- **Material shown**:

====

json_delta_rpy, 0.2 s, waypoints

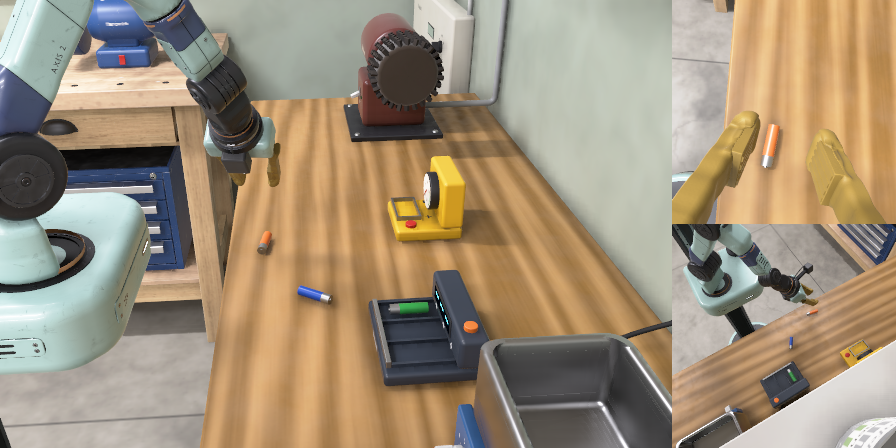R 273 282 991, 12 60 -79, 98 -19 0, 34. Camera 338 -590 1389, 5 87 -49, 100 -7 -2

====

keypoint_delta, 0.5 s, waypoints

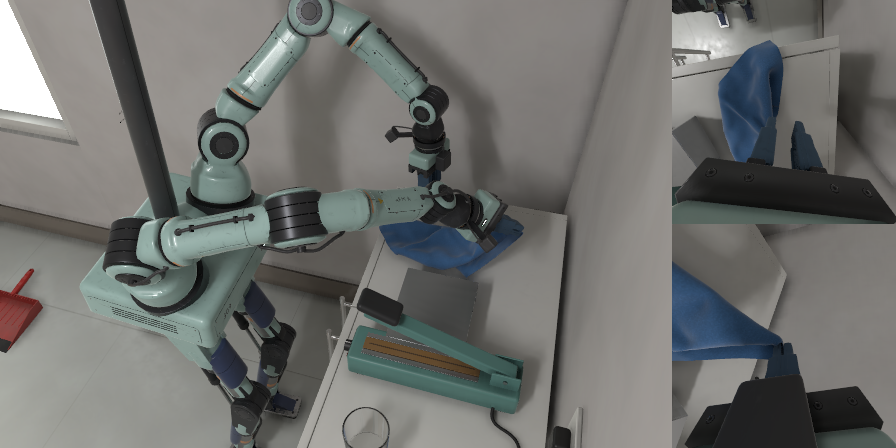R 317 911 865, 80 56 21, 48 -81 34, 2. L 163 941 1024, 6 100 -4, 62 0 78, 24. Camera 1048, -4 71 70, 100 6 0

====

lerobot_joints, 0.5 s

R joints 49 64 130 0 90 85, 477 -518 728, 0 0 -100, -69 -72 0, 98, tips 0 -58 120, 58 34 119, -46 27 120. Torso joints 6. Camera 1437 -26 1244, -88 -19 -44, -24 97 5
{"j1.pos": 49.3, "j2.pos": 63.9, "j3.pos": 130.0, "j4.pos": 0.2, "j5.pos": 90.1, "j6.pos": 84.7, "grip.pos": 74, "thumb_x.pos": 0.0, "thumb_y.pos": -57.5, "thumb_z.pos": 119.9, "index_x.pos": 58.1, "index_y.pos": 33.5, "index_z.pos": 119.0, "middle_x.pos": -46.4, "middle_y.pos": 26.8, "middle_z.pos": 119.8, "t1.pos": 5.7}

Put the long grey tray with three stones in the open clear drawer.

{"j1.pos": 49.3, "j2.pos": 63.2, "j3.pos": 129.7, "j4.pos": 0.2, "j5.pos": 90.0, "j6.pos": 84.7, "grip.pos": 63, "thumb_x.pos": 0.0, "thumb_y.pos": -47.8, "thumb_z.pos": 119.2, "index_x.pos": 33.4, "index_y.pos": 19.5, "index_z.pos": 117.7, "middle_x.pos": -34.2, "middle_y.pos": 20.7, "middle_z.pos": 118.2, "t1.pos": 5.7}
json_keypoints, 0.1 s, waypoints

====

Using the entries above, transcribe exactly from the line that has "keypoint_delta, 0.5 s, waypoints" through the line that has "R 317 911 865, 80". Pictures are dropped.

keypoint_delta, 0.5 s, waypoints

R 317 911 865, 80 56 21, 48 -81 34, 2. L 163 941 1024, 6 100 -4, 62 0 78, 24. Camera 1048, -4 71 70, 100 6 0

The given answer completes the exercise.